Schön gesagt. Hatte auch schon im Rollenspiel die absurdesten Situationen, welche niemals zustande gekommen wären, hätte ich alles nur würfellos (und konventionsfrei) entschieden.

Regeln liefern den "creative constraint" für wirklich tolle Spielerlebnisse.

Im Rollenspiel ist es doch genauso: wenn alles optimal stattfindet, alle sich einig sind dann braucht man prinzipiell keine Regeln - es sei denn man möchte über klare Mechanismen abwickeln.
Interessant wird es, wenn es Uneinigkeiten, Interessenskonflikte über die Ereignisse gibt.

Sehe ich genauso.

Natürlich basieren diese Regeln (wie eigentlich alle Regeln, auch die im richtigen Leben) auf sozialen Absprachen, Normen und Prestige. Natürlich ist keiner an diese Regeln "gebunden" und kann sie ignorieren, die Frage ist, warum er das tut. Ich habe genauso als SL (und auch als Spieler) die Freiheit, jede Regel zu ignorieren, wie ich beim Schach die Freiheit habe, den König über das ganze Feld zu ziehen, die Bauern diagonal laufen zu lassen oder meine Warhammer-Figuren das Spielbrett betreten zu lassen. Wer soll mich denn davon abhalten?

Die Frage ist weiterhin: was will ich damit erreichen? Was für ein Spiel spielen wir dann eigentlich? Will ich gewinnen um jeden Preis (egal was die anderen denken)? Will ich die anderen Spieler durch diesen unvorhersehbaren Zug unter Druck setzen und Spannung aufbauen? Bin ich der Meinung, dass Schach durch die Existenz bretonischer Füseliere bereichert wird? usw. usf.
Und wie denken meine Mitspieler über diesen Anspruch (ist mir deren Meinung überhaupt wichtig)?
Alle diese Fragen können darüber entscheiden, ob eine bestimmte Entscheidung gerechtfertigt ist, oder nicht.

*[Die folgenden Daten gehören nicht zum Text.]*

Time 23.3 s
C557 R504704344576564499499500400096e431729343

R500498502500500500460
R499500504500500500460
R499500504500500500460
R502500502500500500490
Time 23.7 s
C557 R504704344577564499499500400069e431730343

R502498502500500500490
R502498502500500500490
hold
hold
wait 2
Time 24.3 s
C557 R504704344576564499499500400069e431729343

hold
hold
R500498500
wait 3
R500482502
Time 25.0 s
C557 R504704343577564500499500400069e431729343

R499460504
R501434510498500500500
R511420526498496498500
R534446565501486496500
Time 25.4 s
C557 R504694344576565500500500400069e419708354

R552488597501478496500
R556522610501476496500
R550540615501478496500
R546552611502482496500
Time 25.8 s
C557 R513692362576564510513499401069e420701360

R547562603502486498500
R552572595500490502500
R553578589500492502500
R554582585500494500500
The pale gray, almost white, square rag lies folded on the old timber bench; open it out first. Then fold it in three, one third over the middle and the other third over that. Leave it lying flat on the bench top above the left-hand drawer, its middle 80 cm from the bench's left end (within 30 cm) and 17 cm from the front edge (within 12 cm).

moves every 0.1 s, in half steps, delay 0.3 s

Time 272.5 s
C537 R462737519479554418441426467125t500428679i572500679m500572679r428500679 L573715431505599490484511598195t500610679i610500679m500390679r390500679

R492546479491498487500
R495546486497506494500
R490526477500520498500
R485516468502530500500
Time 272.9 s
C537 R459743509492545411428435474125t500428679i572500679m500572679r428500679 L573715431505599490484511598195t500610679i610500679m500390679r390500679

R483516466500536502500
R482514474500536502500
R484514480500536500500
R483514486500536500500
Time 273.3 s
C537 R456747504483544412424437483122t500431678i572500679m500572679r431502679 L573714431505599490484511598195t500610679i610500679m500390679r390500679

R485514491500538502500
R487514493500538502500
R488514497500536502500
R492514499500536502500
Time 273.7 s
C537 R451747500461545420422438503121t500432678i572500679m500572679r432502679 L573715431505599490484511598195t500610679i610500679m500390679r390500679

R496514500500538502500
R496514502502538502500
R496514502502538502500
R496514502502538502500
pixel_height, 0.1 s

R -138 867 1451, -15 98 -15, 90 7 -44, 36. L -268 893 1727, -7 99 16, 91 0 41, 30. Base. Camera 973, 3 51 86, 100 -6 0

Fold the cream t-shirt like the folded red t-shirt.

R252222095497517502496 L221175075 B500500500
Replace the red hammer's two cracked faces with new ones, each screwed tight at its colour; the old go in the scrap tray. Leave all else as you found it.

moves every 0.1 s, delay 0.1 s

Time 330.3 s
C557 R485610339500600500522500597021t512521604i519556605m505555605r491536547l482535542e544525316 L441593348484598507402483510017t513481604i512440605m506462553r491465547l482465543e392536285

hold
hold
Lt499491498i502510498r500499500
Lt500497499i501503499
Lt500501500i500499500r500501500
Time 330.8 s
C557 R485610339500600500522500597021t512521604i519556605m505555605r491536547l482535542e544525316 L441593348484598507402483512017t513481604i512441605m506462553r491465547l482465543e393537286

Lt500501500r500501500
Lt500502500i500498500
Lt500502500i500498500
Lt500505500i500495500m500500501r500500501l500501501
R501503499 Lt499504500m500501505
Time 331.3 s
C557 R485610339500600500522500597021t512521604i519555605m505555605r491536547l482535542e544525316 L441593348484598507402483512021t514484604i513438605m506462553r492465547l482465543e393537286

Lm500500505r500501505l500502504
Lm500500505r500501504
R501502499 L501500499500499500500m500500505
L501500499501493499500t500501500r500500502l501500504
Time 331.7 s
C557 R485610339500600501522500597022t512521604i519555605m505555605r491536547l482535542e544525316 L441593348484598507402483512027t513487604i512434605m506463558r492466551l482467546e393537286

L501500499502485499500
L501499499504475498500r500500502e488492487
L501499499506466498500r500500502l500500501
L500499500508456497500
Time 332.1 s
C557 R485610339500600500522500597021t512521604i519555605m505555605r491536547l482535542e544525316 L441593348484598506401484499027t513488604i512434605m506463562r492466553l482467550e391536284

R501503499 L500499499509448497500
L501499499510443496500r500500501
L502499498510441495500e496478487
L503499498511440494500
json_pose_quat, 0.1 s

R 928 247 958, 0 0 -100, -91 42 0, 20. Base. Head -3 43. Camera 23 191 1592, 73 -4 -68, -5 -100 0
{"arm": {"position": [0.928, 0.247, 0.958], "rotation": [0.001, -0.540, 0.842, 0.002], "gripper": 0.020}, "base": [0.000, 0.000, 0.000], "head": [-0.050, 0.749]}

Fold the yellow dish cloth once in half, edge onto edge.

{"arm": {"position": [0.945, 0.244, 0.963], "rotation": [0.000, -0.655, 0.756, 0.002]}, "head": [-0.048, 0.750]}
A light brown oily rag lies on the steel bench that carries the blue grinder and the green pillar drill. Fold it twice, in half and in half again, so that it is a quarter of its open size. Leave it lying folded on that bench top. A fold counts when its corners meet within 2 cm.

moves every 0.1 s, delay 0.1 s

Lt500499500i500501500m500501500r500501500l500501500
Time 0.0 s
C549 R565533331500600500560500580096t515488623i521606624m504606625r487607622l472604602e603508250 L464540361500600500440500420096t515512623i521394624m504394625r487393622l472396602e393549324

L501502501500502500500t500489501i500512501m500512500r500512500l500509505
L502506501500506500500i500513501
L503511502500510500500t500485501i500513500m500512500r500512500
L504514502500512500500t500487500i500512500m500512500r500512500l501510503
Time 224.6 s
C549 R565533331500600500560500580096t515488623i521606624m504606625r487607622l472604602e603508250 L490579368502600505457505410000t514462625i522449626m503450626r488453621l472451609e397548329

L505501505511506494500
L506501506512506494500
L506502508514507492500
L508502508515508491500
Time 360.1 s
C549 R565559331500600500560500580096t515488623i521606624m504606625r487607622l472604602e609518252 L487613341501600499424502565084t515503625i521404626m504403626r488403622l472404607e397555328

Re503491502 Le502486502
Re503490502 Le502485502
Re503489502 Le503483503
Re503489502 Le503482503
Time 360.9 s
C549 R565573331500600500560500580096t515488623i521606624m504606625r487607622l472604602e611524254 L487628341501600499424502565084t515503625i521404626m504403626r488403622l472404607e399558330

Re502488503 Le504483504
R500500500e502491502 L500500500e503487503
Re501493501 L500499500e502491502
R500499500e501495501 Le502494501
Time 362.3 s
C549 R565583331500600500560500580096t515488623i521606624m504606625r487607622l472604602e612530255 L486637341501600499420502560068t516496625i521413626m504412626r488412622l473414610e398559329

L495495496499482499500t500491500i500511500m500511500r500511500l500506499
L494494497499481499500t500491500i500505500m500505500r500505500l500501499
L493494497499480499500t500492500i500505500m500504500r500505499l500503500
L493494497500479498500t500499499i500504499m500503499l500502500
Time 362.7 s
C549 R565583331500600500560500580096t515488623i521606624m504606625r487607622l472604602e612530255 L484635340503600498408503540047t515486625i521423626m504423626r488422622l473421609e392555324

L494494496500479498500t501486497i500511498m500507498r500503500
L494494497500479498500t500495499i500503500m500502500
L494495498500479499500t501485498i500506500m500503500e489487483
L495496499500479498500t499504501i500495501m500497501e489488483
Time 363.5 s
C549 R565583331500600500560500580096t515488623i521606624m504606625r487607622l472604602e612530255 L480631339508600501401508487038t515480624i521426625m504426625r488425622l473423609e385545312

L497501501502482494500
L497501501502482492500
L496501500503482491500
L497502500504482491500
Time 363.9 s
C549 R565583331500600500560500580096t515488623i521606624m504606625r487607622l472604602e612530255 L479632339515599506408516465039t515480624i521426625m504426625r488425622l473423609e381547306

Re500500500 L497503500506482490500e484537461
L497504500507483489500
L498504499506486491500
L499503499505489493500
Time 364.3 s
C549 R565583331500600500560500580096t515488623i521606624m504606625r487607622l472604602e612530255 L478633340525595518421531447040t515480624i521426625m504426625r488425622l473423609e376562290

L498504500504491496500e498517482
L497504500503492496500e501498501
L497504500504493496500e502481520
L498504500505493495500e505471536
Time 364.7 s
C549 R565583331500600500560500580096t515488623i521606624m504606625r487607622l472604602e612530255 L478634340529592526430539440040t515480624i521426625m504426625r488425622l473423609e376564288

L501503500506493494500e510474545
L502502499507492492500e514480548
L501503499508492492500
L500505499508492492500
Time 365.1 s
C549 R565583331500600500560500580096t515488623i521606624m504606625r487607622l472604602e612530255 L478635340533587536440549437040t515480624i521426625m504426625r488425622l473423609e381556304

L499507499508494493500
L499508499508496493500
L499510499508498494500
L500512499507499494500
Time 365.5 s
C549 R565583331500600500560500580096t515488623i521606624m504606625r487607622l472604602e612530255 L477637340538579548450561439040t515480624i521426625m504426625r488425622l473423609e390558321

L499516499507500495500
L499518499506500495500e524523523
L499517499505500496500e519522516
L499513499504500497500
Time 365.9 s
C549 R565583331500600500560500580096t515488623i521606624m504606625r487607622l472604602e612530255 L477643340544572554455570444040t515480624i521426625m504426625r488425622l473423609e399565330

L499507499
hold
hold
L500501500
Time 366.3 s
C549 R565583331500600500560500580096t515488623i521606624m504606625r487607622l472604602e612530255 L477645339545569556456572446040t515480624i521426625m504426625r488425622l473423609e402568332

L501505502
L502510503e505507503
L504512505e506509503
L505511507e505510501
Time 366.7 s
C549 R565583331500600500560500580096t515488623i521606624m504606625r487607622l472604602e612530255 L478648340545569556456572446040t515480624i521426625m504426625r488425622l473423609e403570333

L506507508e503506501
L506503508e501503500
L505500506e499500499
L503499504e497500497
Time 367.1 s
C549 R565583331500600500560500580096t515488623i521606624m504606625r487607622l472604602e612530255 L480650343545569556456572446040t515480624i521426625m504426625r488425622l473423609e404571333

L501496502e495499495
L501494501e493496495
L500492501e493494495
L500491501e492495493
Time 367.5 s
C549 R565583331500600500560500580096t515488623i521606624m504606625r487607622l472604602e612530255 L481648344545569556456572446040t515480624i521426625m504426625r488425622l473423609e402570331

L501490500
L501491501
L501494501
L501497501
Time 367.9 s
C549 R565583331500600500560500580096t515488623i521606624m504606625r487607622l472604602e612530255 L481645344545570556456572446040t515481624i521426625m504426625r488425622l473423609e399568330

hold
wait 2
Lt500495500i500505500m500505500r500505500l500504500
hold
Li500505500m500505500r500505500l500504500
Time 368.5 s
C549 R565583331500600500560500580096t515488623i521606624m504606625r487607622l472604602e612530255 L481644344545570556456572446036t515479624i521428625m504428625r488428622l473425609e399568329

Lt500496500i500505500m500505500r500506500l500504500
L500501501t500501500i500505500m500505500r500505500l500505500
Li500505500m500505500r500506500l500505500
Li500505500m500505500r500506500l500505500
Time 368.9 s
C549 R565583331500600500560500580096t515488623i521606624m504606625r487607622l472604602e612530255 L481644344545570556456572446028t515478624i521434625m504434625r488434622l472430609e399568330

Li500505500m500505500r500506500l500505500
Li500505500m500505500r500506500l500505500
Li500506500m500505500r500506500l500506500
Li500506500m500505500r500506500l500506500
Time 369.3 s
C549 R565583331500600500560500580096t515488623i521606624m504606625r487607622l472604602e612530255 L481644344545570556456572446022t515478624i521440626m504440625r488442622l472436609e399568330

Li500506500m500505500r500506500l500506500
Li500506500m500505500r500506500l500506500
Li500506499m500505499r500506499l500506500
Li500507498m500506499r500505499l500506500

z.B. habe ich selber die Flowchart aus Theatrix ziemlich schnell über Bord geworfen (und durch Tarot-Karten oder dass Ideen-Deck ersetzt). Meine Begründung war, dass die Entscheidungsknoten der Flowchart zu binär sind und mich nicht inspirieren. Also raus damit. Da die Spieler von der Flowchart-Regel ohnehin nicht explizit was mitkriegen (auch wenn es auf Dauer sehr transparent wird) gab es auch keinen Protest, auch wenn der Unterschied durchaus bemerkt wurde (insgesamt waren die Spieler auch der Meinung, dass sich die Story nach der Änderung "organischer" anfühlte).

Ein anderes Mal hab ich bei Vampire die Menschlichkeitsregeln komplett über den Haufen geworfen. Da bekam ich dann ordentlich Gegenwind von einem Spieler, welcher die alte Regelung mochte (ich denke immer noch, dass die Änderung für die Chronik gut gewesen wäre, aber das Ereignis hat mir auch gezeigt, dass es eine schlechte Idee ist, Regeländerungen (denn nichts anderes ist regel"loses" Spiel - eine Änderung) gegen den Willen der Spieler durchdrücken zu wollen).